Лючия слушала всю эту историю в моем переводе и с уточнениями мужа с наивным интересом, Карло — с раздражением, а я — с любопытством. Что же меня тогда так завело? То ли ее небрежность, то ли его ревность? Неплохо бы разобраться, с кем и за кого я так яростно сражался: с ним за нее или с ней за него, а может, просто с Татьяной за свою независимость? А вот после разговора в лыжной мастерской я вошел в азарт. Но из-за чего? Разговор-то был пустой. Надо вспомнить, только очень трудно собраться с мыслями, почему так мучительно хочется спать. Заразился я, что ли, этой сонной болезнью от Лючии? Хорошо бы только этим… А то еще и мечтательность какая-то напала, выбили меня все эти любовные переживания из колеи. Решил излечиться любовью от любви, а в результате этого лечения попал на больничную койку. Надо, пока тут валяюсь, как бревно, все додумать. Голову чем-то занять, чтобы московские воспоминания не всплывали. Раз решил переключиться, то надо быть последовательным. Хорошо, что Татьянины рассказы Тимофееву оставил, а то сейчас перечитывать бы их начал от скуки. Похоже, мне не хватает ее заморочек? Почему я злюсь на нее? Истории в ее изложении уж больно душещипательные. В жизни, правда, бывает и не такое. А в ее представлении мир состоит из мужчин-подлецов и несчастных женщин. Примитивно однобоко, ни одной стервы, все — жертвы. Даже та, которая любовника в дом пустила через неделю знакомства, получилась невинной страдалицей. Откуда в ней этот дурацкий феминизм? Может быть, ее обижали в жизни? Почему она ничего не рассказывала мне о муже? Дочка, надеюсь, у нее не из пробирки? Я, правда, сам хорош, ни разу не попытался расспросить. Про отца она сама охотно говорила, про работу тоже, кот у нее с языка не сходит, а про мужа — ни слова. Надо у кого-нибудь разузнать. Сколько времени? Семь, позвоню Дариенко, пусть привозит мне свои документы и домашние котлеты, как положено больному. Спать нельзя, ночь впереди. Попробую напрячь мозги и вспомнить по порядку историю с лыжами».

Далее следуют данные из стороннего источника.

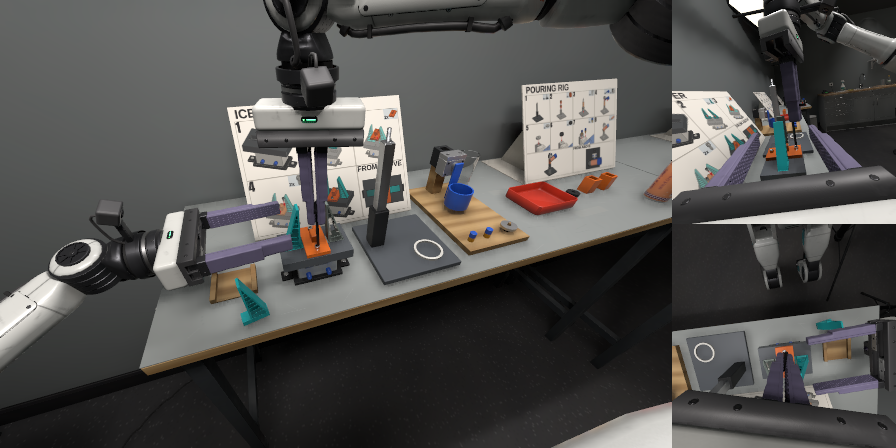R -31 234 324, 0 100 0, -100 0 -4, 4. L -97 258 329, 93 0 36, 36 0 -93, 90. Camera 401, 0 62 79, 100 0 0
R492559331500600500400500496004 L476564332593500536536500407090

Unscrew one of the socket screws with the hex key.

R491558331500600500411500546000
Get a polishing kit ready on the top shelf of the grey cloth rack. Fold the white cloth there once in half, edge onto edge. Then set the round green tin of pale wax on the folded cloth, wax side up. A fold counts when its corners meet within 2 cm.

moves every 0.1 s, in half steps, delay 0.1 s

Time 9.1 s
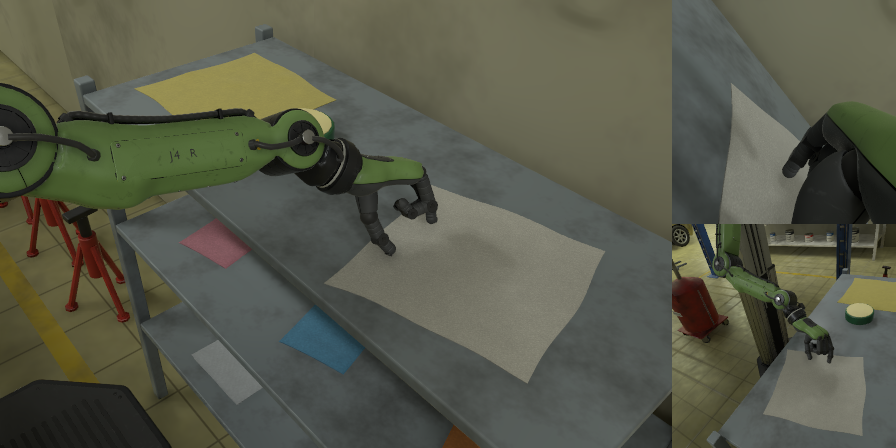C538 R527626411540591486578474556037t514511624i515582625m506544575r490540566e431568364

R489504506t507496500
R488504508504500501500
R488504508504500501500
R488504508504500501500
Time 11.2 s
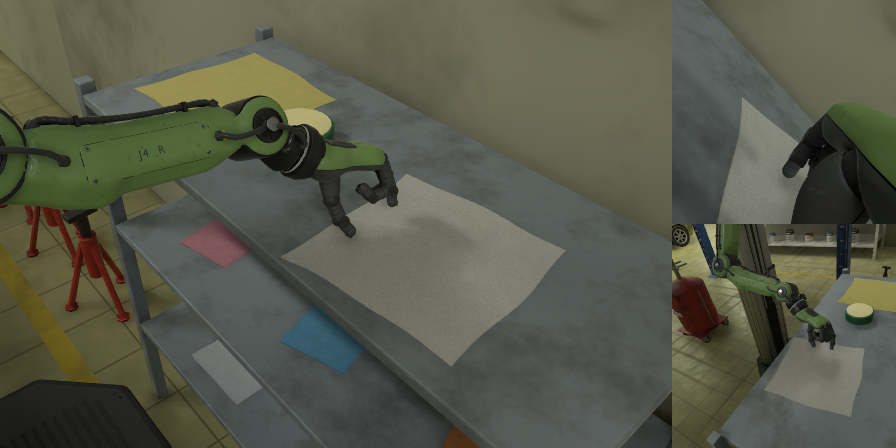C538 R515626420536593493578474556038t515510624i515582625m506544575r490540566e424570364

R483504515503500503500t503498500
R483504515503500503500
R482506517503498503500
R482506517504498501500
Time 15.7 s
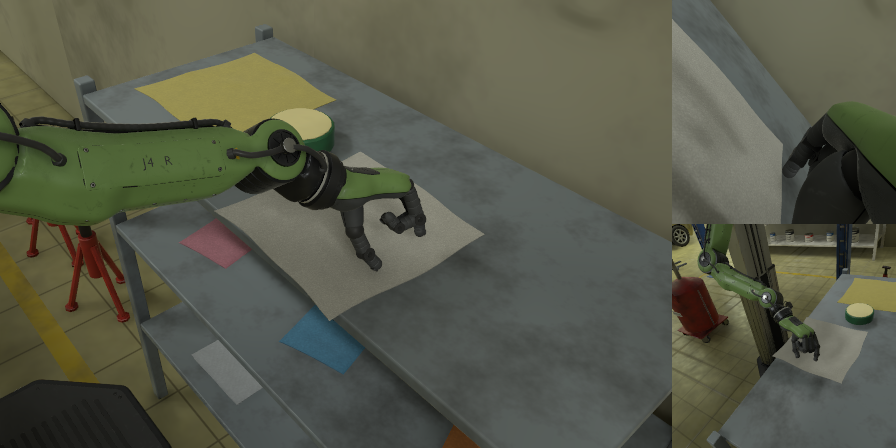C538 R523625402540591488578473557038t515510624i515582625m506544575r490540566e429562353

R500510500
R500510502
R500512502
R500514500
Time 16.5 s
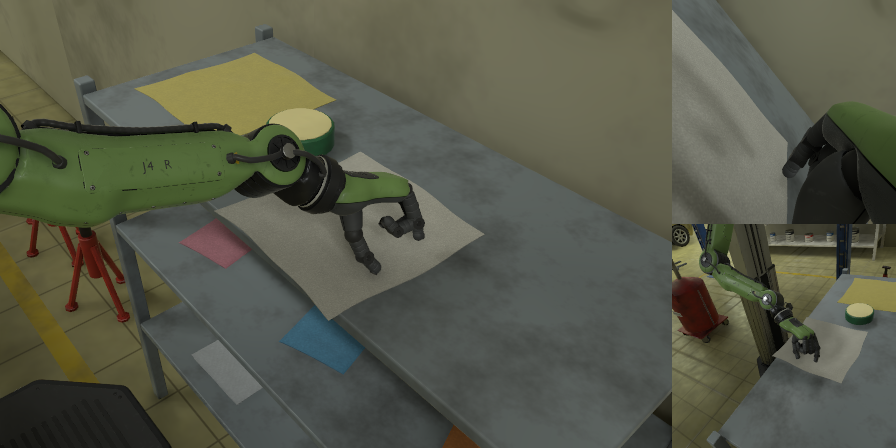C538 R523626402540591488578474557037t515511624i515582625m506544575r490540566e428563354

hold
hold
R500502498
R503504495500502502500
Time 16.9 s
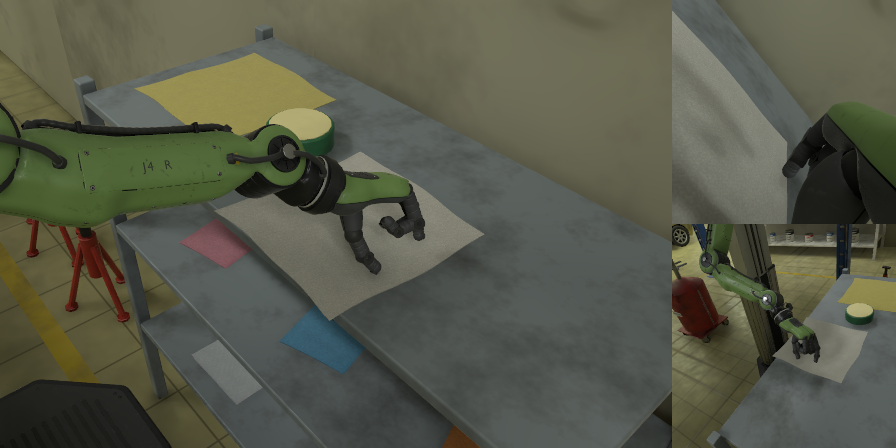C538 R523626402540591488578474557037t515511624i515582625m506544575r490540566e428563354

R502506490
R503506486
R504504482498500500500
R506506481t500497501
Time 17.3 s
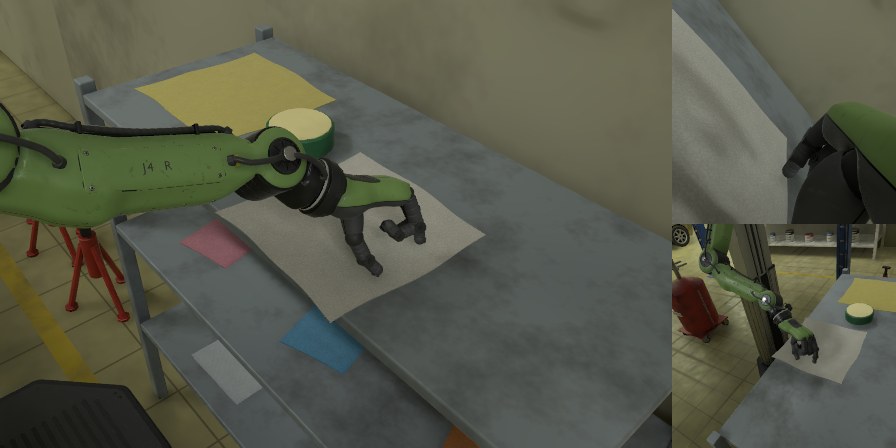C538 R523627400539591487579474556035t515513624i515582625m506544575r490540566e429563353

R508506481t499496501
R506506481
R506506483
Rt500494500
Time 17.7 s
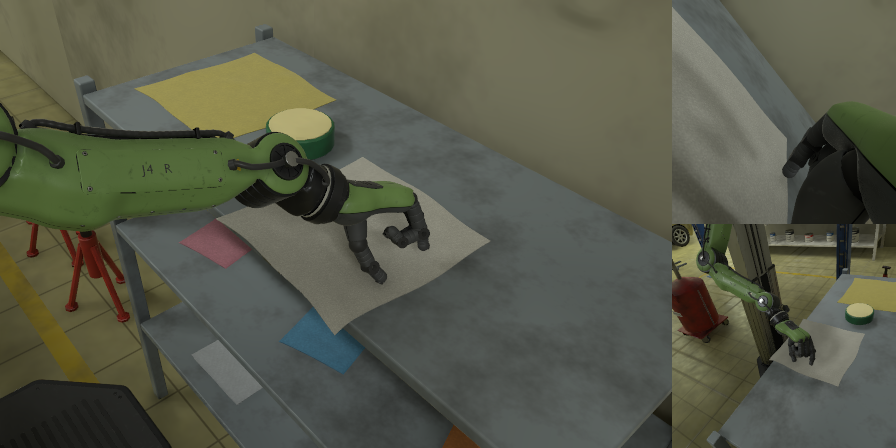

Так размышлял пациент клиники и клиент адвоката Берти, коротая вынужденное безделье на больничной койке. Бездумно пощелкав пультом телевизора, он убрал звуки, сопровождающие бесконечный баскетбольный матч и, уставившись в разноцветную мешанину тел игроков, вернулся к воспоминаниям.
«На том склоне мы с Карло вошли в азарт, пытаясь добиться от лыж и снега максимальной скорости. Каждый спуск был чуть быстрее предыдущего, нас увлекло единоборство с горой. Но «противник» применил запрещенный прием — склон начал подтаивать и выставлять то тут, то там, как подножки, черные острые камни. Трасса менялась от спуска к спуску, и невозможно было на той сумасшедшей скорости, с которой мы носились, успеть обогнуть все черные пятна, грозящие потерей лыж и головы. Я спустился в отличном темпе и решил больше не рисковать, а Карло зашел еще на круг. Пожалуй, он выжал максимум в тот день, но на вираже чиркнул кантом по выступившему там, где еще недавно был хороший наст, острому камню. Удержавшись, он финишировал и озабоченно стал осматривать поврежденную лыжу. По выражению его лица я понял, что он расстроен, и подъехал к нему, не испытывая никакого злорадства, это я точно помню. Его отличные «Россиньоли» были изуродованы широкой царапиной. Обычно с таким дефектом лыжи приходилось выбрасывать, но я предложил Карло попробовать восстановить покрытие заливкой. Мы договорились встретиться в лыжной мастерской моего отеля вечером.